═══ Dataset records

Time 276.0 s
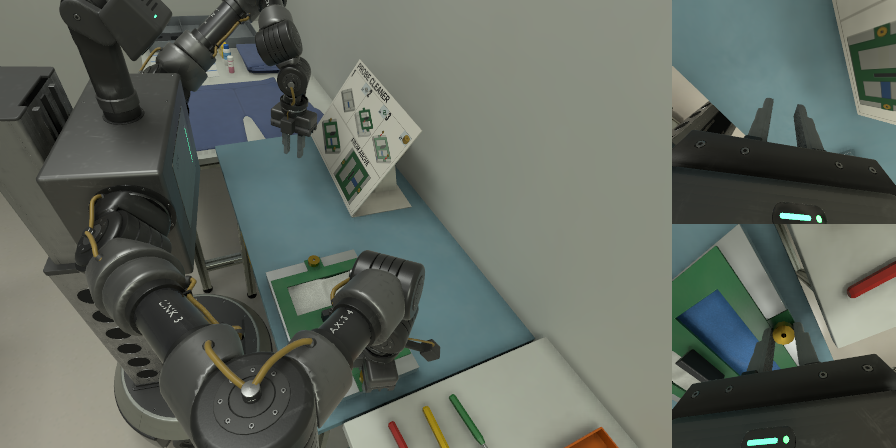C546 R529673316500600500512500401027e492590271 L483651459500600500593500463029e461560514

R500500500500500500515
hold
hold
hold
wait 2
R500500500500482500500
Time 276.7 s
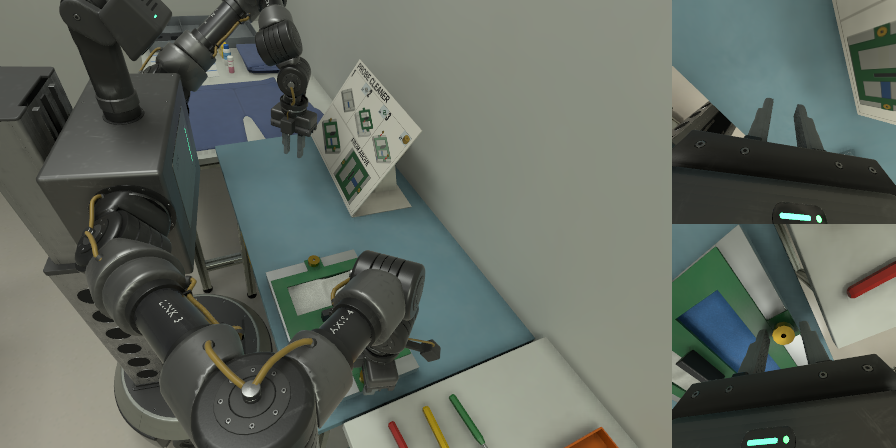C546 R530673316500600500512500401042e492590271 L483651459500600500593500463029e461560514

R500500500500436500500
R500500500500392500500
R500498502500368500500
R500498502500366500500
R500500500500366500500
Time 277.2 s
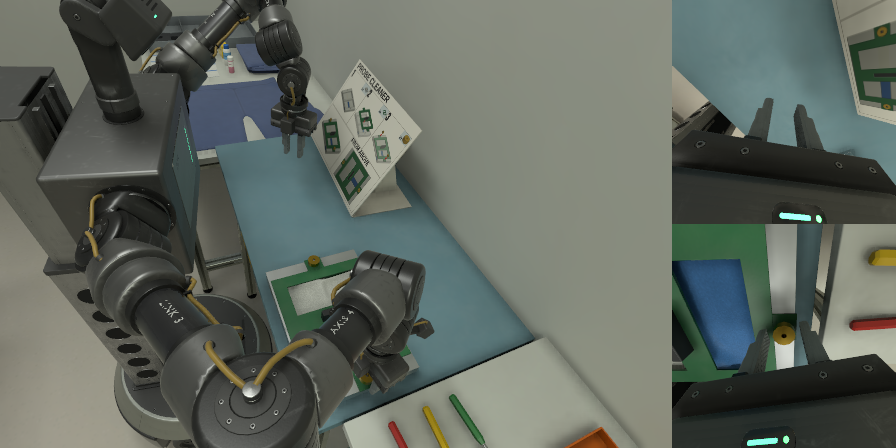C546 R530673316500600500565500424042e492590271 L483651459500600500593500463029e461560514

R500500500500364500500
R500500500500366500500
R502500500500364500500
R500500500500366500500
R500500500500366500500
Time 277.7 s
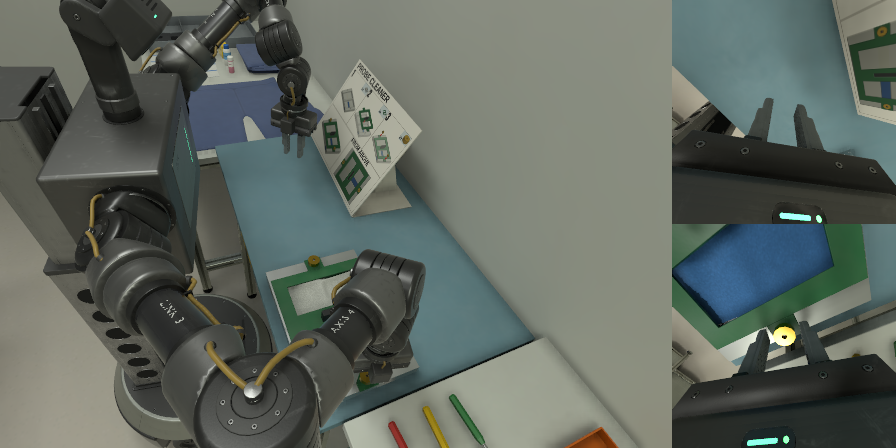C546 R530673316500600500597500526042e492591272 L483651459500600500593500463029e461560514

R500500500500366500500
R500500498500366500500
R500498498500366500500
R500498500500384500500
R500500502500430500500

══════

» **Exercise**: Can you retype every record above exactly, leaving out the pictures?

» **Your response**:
Time 276.0 s
C546 R529673316500600500512500401027e492590271 L483651459500600500593500463029e461560514

R500500500500500500515
hold
hold
hold
wait 2
R500500500500482500500
Time 276.7 s
C546 R530673316500600500512500401042e492590271 L483651459500600500593500463029e461560514

R500500500500436500500
R500500500500392500500
R500498502500368500500
R500498502500366500500
R500500500500366500500
Time 277.2 s
C546 R530673316500600500565500424042e492590271 L483651459500600500593500463029e461560514

R500500500500364500500
R500500500500366500500
R502500500500364500500
R500500500500366500500
R500500500500366500500
Time 277.7 s
C546 R530673316500600500597500526042e492591272 L483651459500600500593500463029e461560514

R500500500500366500500
R500500498500366500500
R500498498500366500500
R500498500500384500500
R500500502500430500500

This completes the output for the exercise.